Resilience is the result of a dynamic set of interactions between a person’s adverse experiences and his or her protective factors. This interaction is what determines the developmental path towards health and well–being or towards illness and dysfunction. No child is magically resilient or invulnerable to ACEs, just as no individual child is automatically doomed in the face of ACEs. These protective factors can include a person’s own biological and developmental characteristics. But protective factors can also include characteristics of the family, community, and systems that mitigate the negative impacts of ACEs. Protective factors help explain how some people who have sustained a great deal of adversity as children have fared relatively well in adulthood.
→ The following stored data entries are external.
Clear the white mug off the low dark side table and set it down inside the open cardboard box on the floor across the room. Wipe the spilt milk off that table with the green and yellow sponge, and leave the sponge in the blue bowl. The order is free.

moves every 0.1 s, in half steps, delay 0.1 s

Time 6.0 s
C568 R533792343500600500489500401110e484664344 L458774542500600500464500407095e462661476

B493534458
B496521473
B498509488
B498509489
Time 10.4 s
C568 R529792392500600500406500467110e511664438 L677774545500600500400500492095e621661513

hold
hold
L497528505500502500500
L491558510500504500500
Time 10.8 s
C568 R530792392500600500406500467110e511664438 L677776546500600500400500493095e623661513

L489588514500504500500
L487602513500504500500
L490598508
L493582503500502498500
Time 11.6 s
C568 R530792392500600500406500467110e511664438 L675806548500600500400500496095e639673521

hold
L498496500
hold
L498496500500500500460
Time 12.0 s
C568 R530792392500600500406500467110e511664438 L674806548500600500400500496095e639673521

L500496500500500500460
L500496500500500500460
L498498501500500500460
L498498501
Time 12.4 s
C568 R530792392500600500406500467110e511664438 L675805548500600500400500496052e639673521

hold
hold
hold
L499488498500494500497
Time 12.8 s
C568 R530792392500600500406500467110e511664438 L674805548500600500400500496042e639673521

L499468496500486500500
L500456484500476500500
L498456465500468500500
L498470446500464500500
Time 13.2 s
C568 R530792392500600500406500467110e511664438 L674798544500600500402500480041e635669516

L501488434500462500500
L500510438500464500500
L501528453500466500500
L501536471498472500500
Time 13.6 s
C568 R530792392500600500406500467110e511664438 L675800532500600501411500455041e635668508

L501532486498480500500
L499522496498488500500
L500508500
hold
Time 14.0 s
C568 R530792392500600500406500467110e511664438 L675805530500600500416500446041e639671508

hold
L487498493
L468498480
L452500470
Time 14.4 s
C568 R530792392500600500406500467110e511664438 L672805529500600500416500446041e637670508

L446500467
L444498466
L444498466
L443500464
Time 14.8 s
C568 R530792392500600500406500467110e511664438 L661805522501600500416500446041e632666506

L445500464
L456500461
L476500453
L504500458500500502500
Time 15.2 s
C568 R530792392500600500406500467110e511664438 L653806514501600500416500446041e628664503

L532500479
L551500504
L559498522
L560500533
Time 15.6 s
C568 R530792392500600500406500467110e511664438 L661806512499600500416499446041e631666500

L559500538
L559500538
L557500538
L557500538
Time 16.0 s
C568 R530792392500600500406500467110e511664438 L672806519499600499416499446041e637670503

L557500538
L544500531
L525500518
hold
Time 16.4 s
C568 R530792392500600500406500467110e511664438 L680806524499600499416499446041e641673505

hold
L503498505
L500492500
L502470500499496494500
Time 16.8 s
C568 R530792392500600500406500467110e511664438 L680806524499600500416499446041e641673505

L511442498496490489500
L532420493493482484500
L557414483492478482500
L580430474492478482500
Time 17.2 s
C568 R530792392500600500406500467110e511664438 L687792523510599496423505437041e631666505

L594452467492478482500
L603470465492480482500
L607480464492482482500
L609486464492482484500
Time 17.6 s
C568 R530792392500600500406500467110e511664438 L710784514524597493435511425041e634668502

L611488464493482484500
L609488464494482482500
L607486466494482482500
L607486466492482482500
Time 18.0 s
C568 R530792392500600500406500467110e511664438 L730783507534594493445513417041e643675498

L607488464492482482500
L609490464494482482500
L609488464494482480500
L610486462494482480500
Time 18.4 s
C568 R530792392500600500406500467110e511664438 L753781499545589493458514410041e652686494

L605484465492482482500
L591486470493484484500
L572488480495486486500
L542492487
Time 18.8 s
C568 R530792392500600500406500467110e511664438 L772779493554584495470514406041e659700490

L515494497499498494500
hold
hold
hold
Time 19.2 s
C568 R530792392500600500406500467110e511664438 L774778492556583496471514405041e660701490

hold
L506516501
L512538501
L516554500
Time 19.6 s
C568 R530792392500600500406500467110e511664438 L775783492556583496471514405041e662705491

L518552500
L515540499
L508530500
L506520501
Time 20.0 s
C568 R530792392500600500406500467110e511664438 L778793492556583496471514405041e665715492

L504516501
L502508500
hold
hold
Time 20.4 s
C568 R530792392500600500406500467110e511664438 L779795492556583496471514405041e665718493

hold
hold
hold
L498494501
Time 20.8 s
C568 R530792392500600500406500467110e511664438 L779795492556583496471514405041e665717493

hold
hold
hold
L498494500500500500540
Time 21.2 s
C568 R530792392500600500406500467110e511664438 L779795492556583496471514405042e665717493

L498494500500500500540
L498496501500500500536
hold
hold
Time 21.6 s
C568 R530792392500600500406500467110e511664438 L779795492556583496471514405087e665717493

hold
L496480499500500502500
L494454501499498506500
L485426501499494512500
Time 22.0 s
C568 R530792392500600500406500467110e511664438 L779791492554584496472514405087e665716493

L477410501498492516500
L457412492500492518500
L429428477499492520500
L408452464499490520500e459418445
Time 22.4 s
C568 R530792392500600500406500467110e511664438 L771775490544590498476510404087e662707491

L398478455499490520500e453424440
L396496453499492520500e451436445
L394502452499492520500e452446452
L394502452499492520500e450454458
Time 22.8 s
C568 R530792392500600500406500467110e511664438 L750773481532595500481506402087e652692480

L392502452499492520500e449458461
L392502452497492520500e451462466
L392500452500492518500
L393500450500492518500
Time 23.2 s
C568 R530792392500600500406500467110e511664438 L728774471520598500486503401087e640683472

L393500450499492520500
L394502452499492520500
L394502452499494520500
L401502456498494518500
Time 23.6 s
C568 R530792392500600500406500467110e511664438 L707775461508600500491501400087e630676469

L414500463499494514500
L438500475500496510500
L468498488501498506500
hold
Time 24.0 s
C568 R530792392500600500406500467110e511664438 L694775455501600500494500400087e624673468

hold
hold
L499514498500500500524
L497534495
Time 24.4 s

The presence of protective factors, particularly safe, stable, and nurturing relationships, can often mitigate the consequences of ACEs. Individuals, families, and communities can all influence the development of many protective factors throughout a child’s life that can impact his or her development.

How does resilience develop? There are multiple pathways to resilience. Resilience researchers continue to refine understanding about the ingredients and processes involved in supporting resilience. However, there is agreement about a variety of important individual, family and community conditions that support resilience.

  • Close relationships with competent caregivers or other caring adults
  • Parent resilience
  • Caregiver knowledge and application of positive parenting skills
  • Identifying and cultivating a sense of purpose (faith, culture, identity)
  • Individual developmental competencies (problem solving skills, self–regulation, agency)
  • Children’s social and emotional health
  • Social connections
  • Socioeconomic advantages and concrete support for parents and families
  • Communities and social systems that support health and development, and nurture human capital

Protective factors help a child feel safe more quickly after experiencing the toxic stress of ACEs and help to neutralize the physical changes that naturally occur during and after trauma. If the child’s protective networks are in good working order, development is strong even in the face of severe adversity.
If these major systems are impaired, either before or after the ACE, then the risk for developmental problems is much greater. This is particularly true if the environmental hazards are prolonged. In sum, even the negative consequences of toxic stress from ACEs can be buffered with the support of caring, competent adults and appropriate intervention and support.